DOJ Sues California Over Glock Ban; Brennan Sues Trump Administration Over Probe Records
What the left says
Lean left“Brennan Calls DOJ Investigations Vindictive as Trump Administration Targets Former CIA Director”
Left-leaning coverage centers on Brennan's lawsuit as a civil liberties alarm, framing the DOJ's investigation of the former CIA director as a continuation of Trump's long-standing pattern of using law enforcement against political adversaries. Brennan's legal team's language, that he is being "vindictively singled out," gets prominent placement, and the Russia-probe origins of the investigation are treated as context suggesting score-settling rather than legitimate inquiry. The California Glock lawsuit registers mostly as a predictable piece of the administration's broader gun-rights agenda, with Dhillon's advance warning to Newsom cast as a political performance rather than genuine legal process. The throughline in left-framing is institutional damage: an attorney general's office increasingly used as a weapon against critics, former officials, and Democratic state governments.
What the right says
Right“Trump DOJ Follows Through on California Gun Law Lawsuit, Targets Glock Ban”
Right-leaning outlets lead with the California lawsuit as a promise kept, emphasizing that Harmeet Dhillon warned Newsom and Bonta before pulling the trigger on litigation, which frames the DOJ as deliberate and procedurally correct rather than impulsive.
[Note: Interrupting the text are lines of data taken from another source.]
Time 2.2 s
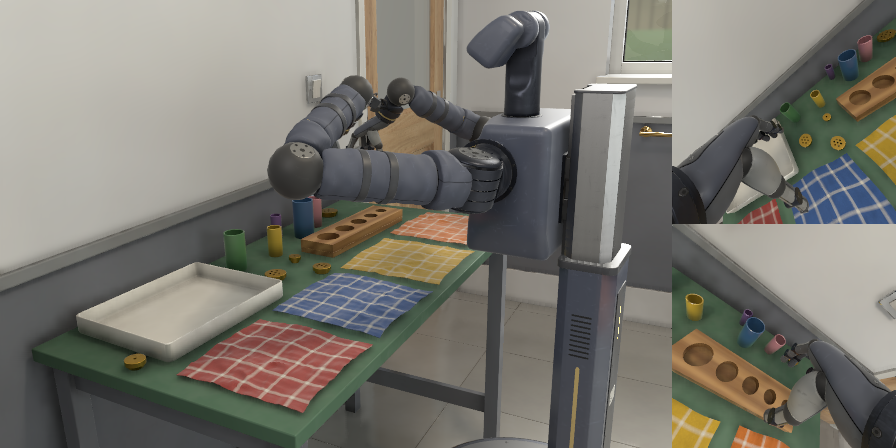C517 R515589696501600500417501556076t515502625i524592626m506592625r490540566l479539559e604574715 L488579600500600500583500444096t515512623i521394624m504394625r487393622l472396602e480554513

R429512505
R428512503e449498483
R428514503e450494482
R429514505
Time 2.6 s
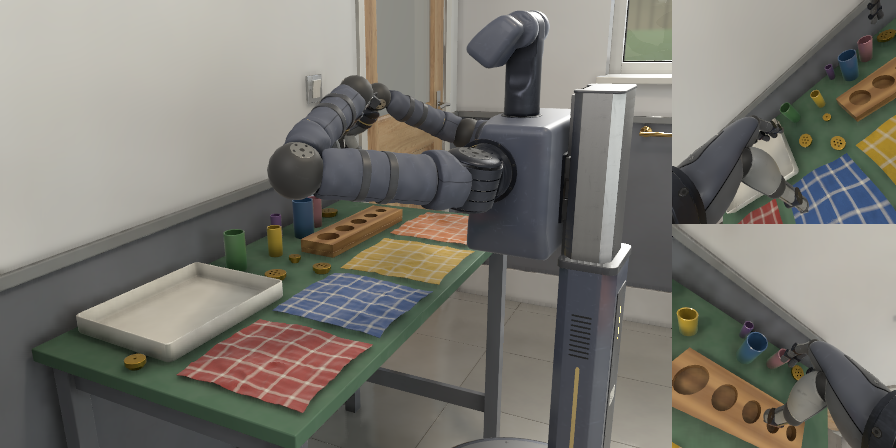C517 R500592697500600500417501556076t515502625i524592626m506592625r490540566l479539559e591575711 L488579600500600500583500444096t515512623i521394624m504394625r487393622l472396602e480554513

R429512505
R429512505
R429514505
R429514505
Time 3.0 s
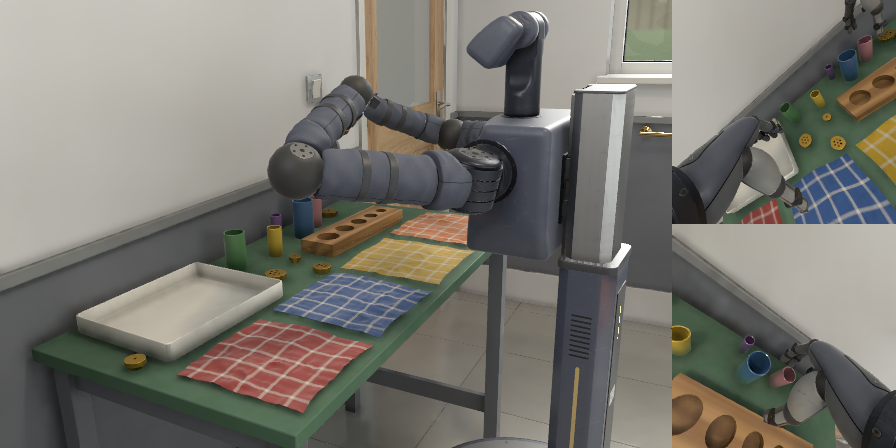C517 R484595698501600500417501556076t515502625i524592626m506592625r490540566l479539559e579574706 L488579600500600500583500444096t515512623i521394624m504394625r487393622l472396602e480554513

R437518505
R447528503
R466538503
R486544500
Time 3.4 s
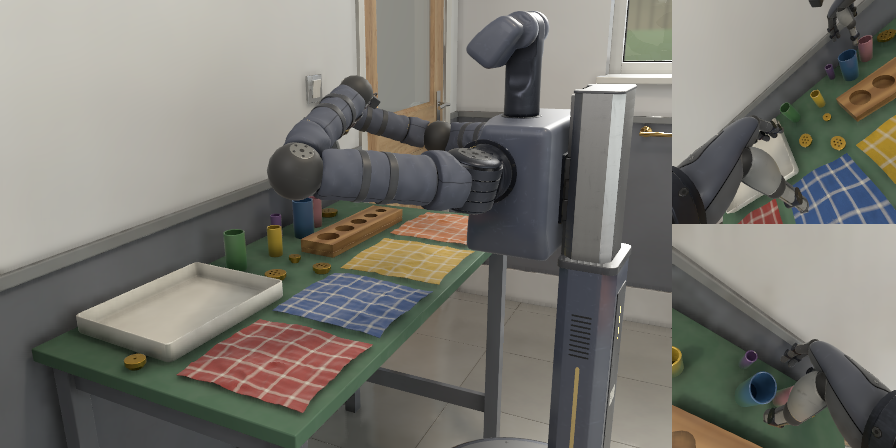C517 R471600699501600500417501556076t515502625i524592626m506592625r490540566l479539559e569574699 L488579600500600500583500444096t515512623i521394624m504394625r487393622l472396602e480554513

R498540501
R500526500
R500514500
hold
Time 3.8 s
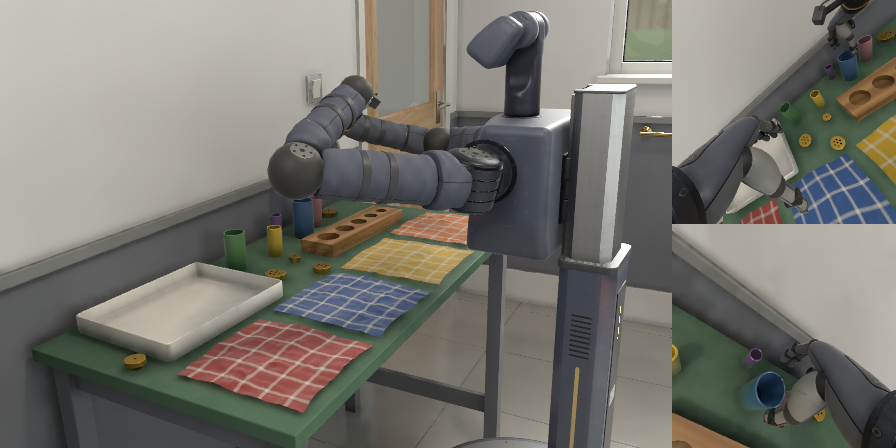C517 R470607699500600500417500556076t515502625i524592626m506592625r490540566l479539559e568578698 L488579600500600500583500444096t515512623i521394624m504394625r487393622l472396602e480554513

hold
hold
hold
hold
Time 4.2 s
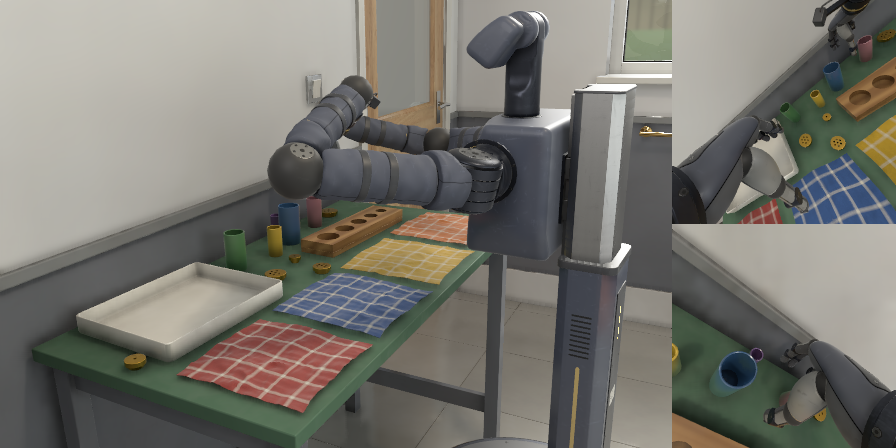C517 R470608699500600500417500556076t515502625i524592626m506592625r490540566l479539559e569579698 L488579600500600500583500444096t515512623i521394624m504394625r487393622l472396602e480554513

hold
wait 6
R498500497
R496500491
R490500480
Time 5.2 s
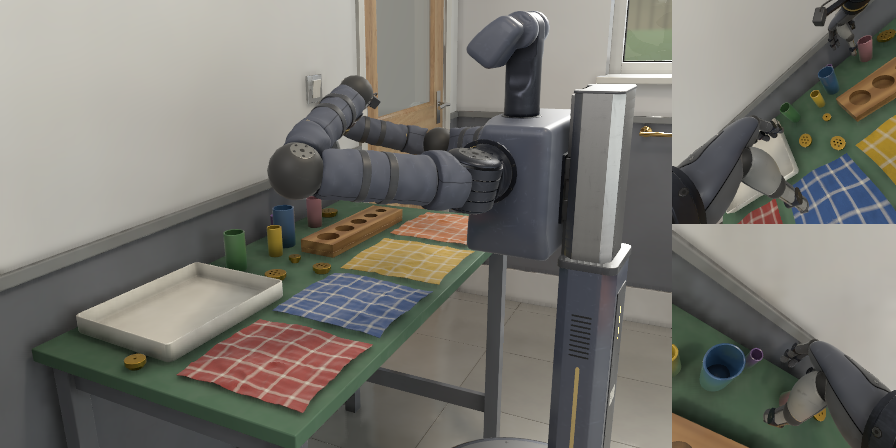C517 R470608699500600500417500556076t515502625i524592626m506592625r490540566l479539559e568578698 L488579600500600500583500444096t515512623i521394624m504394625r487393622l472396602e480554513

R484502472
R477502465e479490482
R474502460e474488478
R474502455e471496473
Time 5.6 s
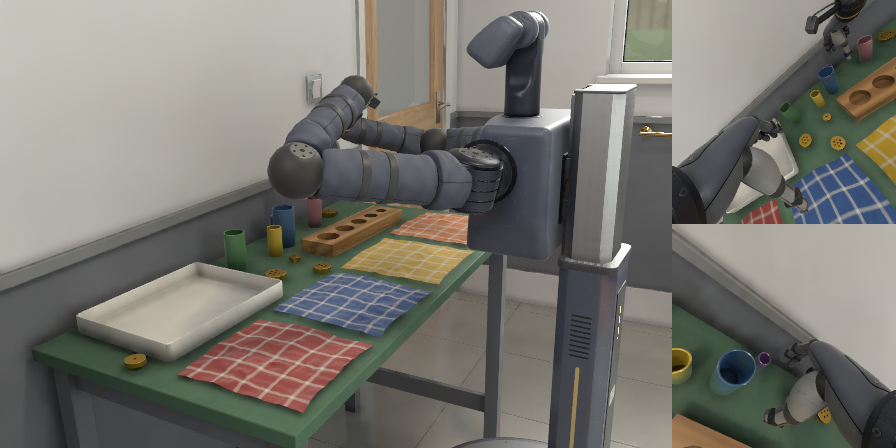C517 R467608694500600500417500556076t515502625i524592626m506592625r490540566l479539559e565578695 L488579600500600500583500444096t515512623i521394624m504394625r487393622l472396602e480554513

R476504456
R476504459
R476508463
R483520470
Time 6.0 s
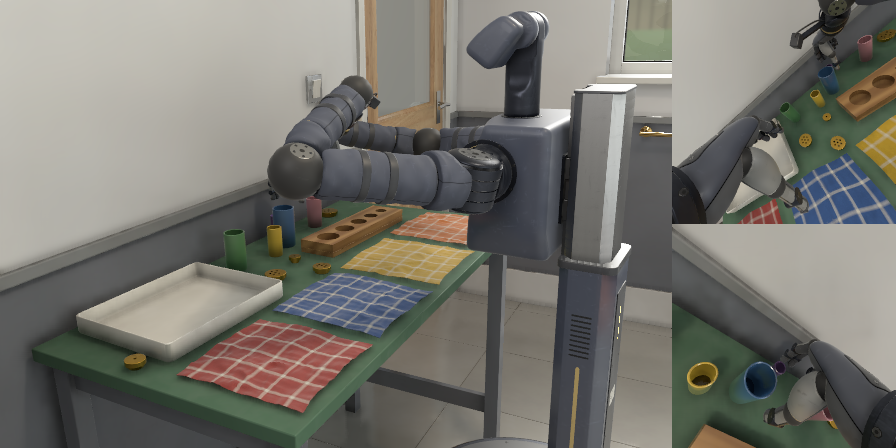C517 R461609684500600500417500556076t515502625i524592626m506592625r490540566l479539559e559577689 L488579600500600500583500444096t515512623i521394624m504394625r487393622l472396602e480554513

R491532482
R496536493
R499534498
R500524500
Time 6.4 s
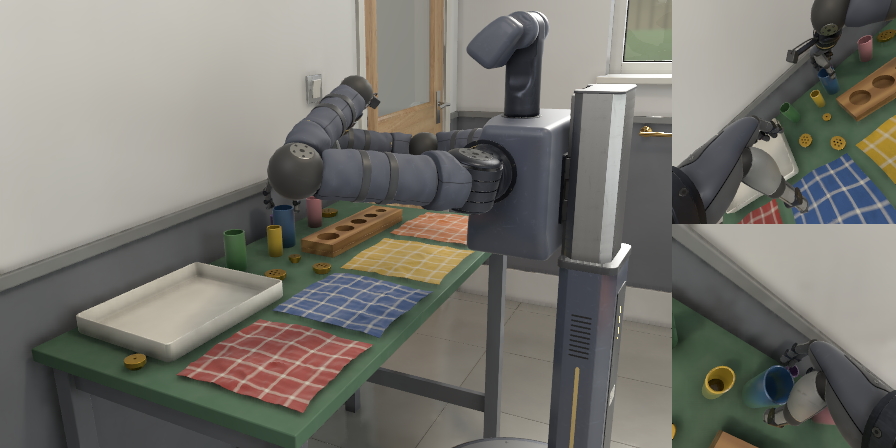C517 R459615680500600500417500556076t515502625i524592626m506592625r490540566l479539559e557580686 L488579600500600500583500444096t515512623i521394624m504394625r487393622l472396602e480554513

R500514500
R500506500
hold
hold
Breitbart's headline, "As Promised," signals the core framing: the administration said it would defend Second Amendment rights against a blue-state overreach and it did exactly that. The Brennan lawsuit receives cooler treatment on the right, with coverage noting the DOJ confirmed the investigation in July 2025 and that it centers on Brennan's handling of the Russia-collusion inquiry, a long-contested episode that right-leaning outlets have consistently portrayed as a politically motivated overreach by the intelligence community. The implicit argument is that accountability, not vindictiveness, explains the scrutiny Brennan now faces.